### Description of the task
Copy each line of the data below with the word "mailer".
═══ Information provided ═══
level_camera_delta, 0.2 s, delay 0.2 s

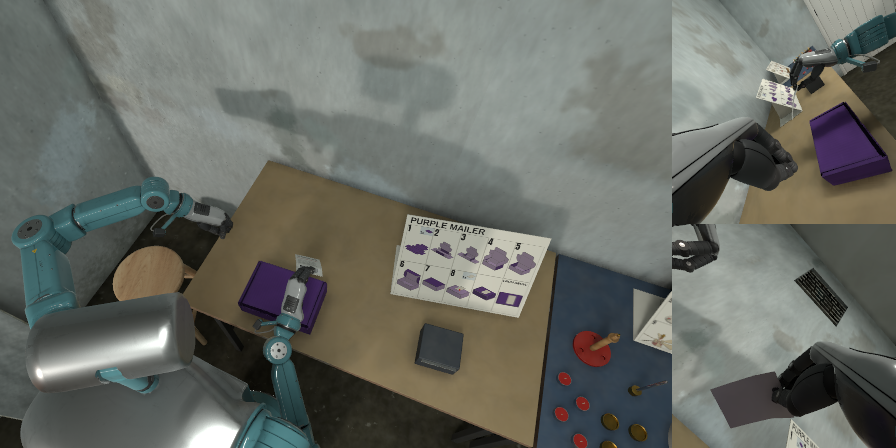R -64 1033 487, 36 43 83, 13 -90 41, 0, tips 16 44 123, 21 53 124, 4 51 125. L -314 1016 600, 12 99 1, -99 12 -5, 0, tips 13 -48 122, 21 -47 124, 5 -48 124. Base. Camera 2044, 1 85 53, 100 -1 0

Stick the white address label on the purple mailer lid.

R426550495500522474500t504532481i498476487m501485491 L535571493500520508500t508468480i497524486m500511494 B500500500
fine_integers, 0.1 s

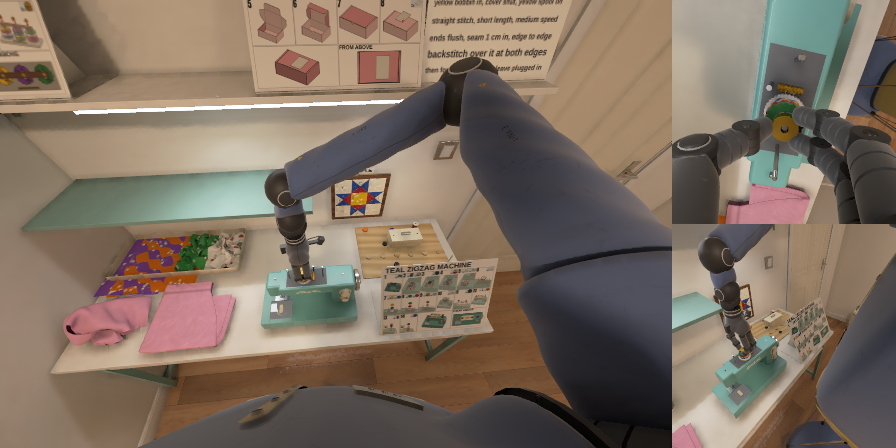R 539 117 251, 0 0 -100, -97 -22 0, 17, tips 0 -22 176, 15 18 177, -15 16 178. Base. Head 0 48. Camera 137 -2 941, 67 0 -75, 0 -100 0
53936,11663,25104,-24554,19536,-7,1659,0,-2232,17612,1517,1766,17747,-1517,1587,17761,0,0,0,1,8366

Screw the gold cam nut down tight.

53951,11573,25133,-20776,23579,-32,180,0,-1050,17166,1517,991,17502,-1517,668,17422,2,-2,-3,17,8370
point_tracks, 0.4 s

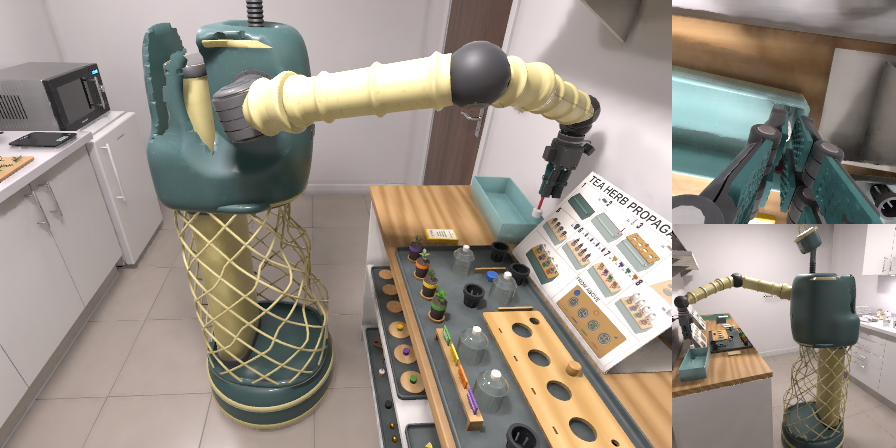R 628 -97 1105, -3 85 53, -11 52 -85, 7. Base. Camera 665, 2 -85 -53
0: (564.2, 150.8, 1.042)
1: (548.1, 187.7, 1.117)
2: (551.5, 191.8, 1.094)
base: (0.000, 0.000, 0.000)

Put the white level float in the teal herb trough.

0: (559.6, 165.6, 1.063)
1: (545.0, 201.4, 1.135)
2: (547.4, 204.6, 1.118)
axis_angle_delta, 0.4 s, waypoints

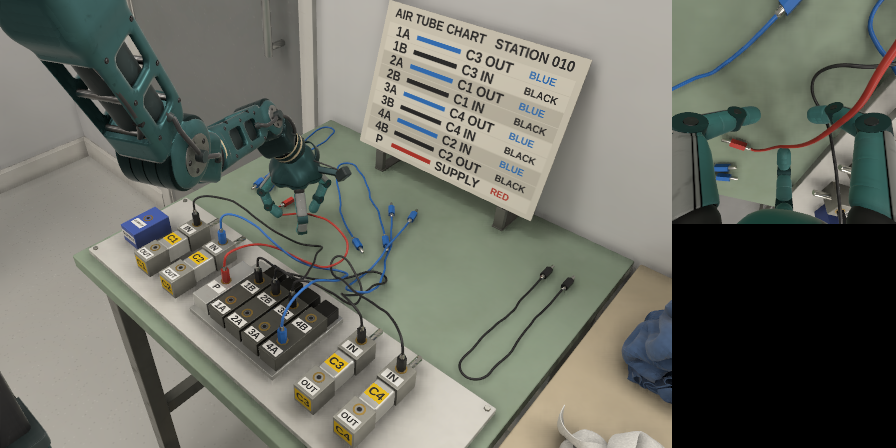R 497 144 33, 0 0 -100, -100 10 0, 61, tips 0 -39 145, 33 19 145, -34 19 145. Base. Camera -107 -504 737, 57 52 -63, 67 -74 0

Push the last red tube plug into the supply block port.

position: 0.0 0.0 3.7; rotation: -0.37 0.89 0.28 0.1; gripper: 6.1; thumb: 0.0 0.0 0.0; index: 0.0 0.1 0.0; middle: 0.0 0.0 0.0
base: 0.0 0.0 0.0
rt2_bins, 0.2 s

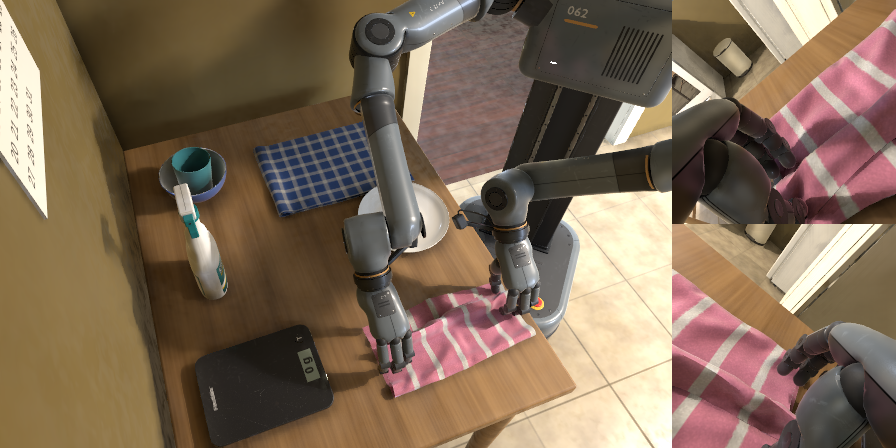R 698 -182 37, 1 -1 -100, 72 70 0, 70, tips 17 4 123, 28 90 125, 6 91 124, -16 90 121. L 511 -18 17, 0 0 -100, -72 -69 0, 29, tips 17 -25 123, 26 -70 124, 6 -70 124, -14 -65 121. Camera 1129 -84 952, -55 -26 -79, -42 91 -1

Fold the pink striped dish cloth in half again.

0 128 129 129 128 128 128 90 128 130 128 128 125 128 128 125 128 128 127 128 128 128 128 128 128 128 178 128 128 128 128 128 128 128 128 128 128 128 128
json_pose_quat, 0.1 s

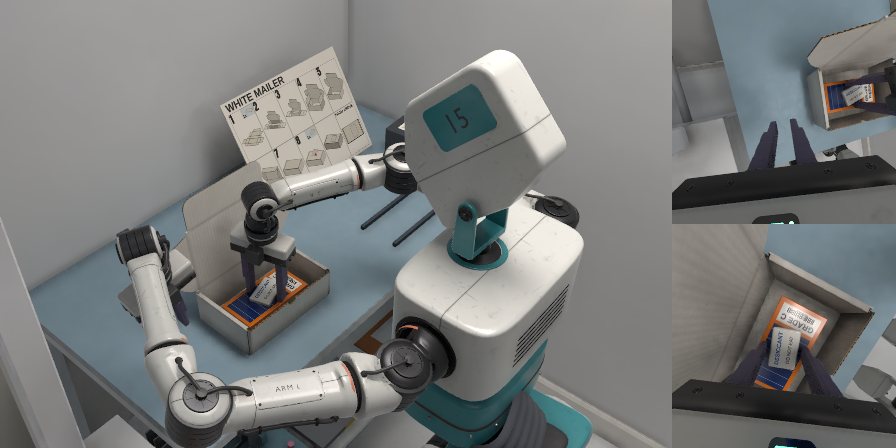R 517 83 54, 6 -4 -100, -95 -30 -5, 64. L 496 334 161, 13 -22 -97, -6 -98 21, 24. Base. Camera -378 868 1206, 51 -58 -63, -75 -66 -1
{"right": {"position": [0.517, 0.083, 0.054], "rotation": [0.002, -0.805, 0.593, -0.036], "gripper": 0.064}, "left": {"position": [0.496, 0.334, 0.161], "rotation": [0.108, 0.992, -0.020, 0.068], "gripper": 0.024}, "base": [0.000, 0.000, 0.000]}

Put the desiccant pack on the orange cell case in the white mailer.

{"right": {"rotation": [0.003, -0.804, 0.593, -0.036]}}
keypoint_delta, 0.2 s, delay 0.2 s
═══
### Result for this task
Stick the white address label on the purple mailer lid.
Put the desiccant pack on the orange cell case in the white mailer.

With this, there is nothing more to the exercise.